Part 1: Installing, configuring and testing persistent PostgreSQL connection pooling

Part 2: PgBouncer Connection Pooling: What to do when persistent connectivity is lost

Part 3: Can PgBouncer handle failover to a new machine?

 

In this post we're going to try something a little more extreme than in the previous blogs. We’ll bring the Master database down completely (in a controlled fashion - we don’t want to break anything, just simulate a complete database outage) and see if the PgBouncer session can survive everything we throw at it!

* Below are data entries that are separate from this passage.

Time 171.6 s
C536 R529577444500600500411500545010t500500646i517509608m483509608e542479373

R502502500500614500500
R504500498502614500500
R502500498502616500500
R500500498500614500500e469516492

For the purpose of demonstration, I’ll use EDB Failover Manager™ (EFM) to control failover and management of the Virtual IP (VIP) during this process. EFM detects and controls any deliberate or accidental failover between databases in streaming replication, and passes the VIP between the current Master database to allow the application a single IP address with which to access the cluster currently maintaining the single point of truth in the system.

You don’t need to use EFM; there are other options available with similar capabilities and with varying levels of support. For instance, pgpool-ii can provide connection pooling, replication and load balancing in addition to controlling the VIP. You can find information on the community edition of pgpool-ii (including watchdog VIP management) on this website. And, if you are looking for enterprise support, you can learn about the EDB version of pgpool-ii on the EnterpriseDB website

 

Performing Controlled Switchover

I’ll start by performing a controlled switchover (or “promote” command) using EFM, however, later I’ll bring down the Master database completely to simulate database failure. The VIP in my setup is always set to the reserved address 192.168.15.200, and PgBouncer will always connect to this IP address. The database host holding the VIP is marked with an asterisk * to the right of the VIP column.

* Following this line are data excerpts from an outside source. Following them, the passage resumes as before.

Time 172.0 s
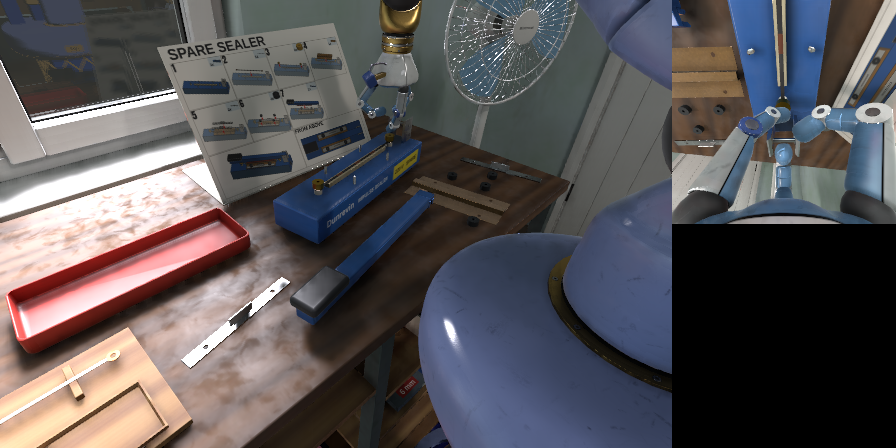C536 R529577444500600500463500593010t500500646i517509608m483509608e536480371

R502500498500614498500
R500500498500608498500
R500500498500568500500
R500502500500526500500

# ./efm promote efm -switchover

Promote/switchover command accepted by local agent. Proceeding with promotion and will reconfigure original master. Run the 'cluster-status' command for information about the new cluster state.

 

And checking the EFM cluster status:

# ./efm cluster-status efm

Cluster Status: efm



Agent Type  Address              Agent  DB       VIP

-----------------------------------------------------------------------

Master      192.168.15.6         UP     UP       192.168.15.200*

Standby     192.168.15.8         UP     UP       192.168.15.200

Witness     192.168.15.9         UP     N/A      192.168.15.200



Allowed node host list:

192.168.15.9 192.168.15.6 192.168.15.8



Membership coordinator: 192.168.15.9



Standby priority host list:

192.168.15.8



Promote Status:



DB Type     Address              WAL Received LSN   WAL Replayed LSN   Info

---------------------------------------------------------------------------

Master      192.168.15.6                            0/9000060          

Standby     192.168.15.8         0/9000060          0/9000060          



Standby database(s) in sync with master. It is safe to promote.

 

Bringing Down the Master Database

Let’s bring down the Master, wait for EFM to fail over to the Standby and see if PgBouncer can tell the difference. (A quick test showed that our PgBouncer connection is still active.)

On the Master:

# systemctl stop edb-as-11

 

And, once automatic failover has completed, check the cluster status:

# ./efm cluster-status efm

Cluster Status: efm



Agent Type  Address              Agent  DB       VIP

-----------------------------------------------------------------------

Idle        192.168.15.6         UP     UNKNOWN  192.168.15.200

Master      192.168.15.8         UP     UP       192.168.15.200*

Witness     192.168.15.9         UP     N/A      192.168.15.200



Allowed node host list:

192.168.15.9 192.168.15.6 192.168.15.8



Membership coordinator: 192.168.15.9



Standby priority host list:

(List is empty.)



Promote Status:



DB Type     Address              WAL Received LSN   WAL Replayed LSN   Info

---------------------------------------------------------------------------

Master      192.168.15.8                            0/A0001E0          



No standby databases were found.



Idle Node Status (idle nodes ignored in WAL LSN comparisons):



Address              WAL Received LSN   WAL Replayed LSN   Info

---------------------------------------------------------------

192.168.15.6         UNKNOWN            UNKNOWN            Connection to 192.168.15.6:5444 refused. Check that the hostname and port are correct and that the postmaster is accepting TCP/IP connections.

 

Failover to the New Master Database

The new Master has taken over, has taken control of the VIP, and there is a warning in the Node Status that the old Master is no longer accepting connections.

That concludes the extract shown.